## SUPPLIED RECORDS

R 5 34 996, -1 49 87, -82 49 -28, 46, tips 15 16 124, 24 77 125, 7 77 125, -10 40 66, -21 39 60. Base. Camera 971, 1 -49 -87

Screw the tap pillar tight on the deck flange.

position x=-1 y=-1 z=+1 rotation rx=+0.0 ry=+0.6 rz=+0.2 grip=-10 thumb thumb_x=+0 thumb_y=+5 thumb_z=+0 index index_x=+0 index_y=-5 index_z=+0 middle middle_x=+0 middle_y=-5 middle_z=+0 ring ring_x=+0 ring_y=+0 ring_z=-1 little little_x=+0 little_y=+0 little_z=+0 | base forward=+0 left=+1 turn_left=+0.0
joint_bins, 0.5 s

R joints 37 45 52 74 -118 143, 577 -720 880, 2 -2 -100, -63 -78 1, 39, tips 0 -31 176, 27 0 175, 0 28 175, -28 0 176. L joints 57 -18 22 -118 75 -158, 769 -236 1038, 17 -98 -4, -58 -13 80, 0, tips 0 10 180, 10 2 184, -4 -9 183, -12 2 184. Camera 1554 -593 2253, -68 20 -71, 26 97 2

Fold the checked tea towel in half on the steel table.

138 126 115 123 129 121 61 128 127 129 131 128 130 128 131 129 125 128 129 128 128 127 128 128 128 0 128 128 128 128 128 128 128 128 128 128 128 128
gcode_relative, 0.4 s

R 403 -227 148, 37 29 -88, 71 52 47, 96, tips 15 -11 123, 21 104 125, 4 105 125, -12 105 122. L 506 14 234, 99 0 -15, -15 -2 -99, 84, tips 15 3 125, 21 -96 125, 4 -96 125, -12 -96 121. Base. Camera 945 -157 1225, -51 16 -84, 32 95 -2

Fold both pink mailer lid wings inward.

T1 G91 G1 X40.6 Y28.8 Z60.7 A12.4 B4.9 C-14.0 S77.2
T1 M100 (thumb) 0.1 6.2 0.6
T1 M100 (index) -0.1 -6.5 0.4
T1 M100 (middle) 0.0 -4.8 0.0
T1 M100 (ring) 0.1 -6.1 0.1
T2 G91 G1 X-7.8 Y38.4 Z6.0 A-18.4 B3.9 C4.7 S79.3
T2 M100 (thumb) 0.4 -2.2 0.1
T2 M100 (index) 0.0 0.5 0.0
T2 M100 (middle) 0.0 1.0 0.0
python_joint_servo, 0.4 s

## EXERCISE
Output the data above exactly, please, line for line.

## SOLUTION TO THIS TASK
R 5 34 996, -1 49 87, -82 49 -28, 46, tips 15 16 124, 24 77 125, 7 77 125, -10 40 66, -21 39 60. Base. Camera 971, 1 -49 -87

Screw the tap pillar tight on the deck flange.

position x=-1 y=-1 z=+1 rotation rx=+0.0 ry=+0.6 rz=+0.2 grip=-10 thumb thumb_x=+0 thumb_y=+5 thumb_z=+0 index index_x=+0 index_y=-5 index_z=+0 middle middle_x=+0 middle_y=-5 middle_z=+0 ring ring_x=+0 ring_y=+0 ring_z=-1 little little_x=+0 little_y=+0 little_z=+0 | base forward=+0 left=+1 turn_left=+0.0
joint_bins, 0.5 s

R joints 37 45 52 74 -118 143, 577 -720 880, 2 -2 -100, -63 -78 1, 39, tips 0 -31 176, 27 0 175, 0 28 175, -28 0 176. L joints 57 -18 22 -118 75 -158, 769 -236 1038, 17 -98 -4, -58 -13 80, 0, tips 0 10 180, 10 2 184, -4 -9 183, -12 2 184. Camera 1554 -593 2253, -68 20 -71, 26 97 2

Fold the checked tea towel in half on the steel table.

138 126 115 123 129 121 61 128 127 129 131 128 130 128 131 129 125 128 129 128 128 127 128 128 128 0 128 128 128 128 128 128 128 128 128 128 128 128
gcode_relative, 0.4 s

R 403 -227 148, 37 29 -88, 71 52 47, 96, tips 15 -11 123, 21 104 125, 4 105 125, -12 105 122. L 506 14 234, 99 0 -15, -15 -2 -99, 84, tips 15 3 125, 21 -96 125, 4 -96 125, -12 -96 121. Base. Camera 945 -157 1225, -51 16 -84, 32 95 -2

Fold both pink mailer lid wings inward.

T1 G91 G1 X40.6 Y28.8 Z60.7 A12.4 B4.9 C-14.0 S77.2
T1 M100 (thumb) 0.1 6.2 0.6
T1 M100 (index) -0.1 -6.5 0.4
T1 M100 (middle) 0.0 -4.8 0.0
T1 M100 (ring) 0.1 -6.1 0.1
T2 G91 G1 X-7.8 Y38.4 Z6.0 A-18.4 B3.9 C4.7 S79.3
T2 M100 (thumb) 0.4 -2.2 0.1
T2 M100 (index) 0.0 0.5 0.0
T2 M100 (middle) 0.0 1.0 0.0
python_joint_servo, 0.4 s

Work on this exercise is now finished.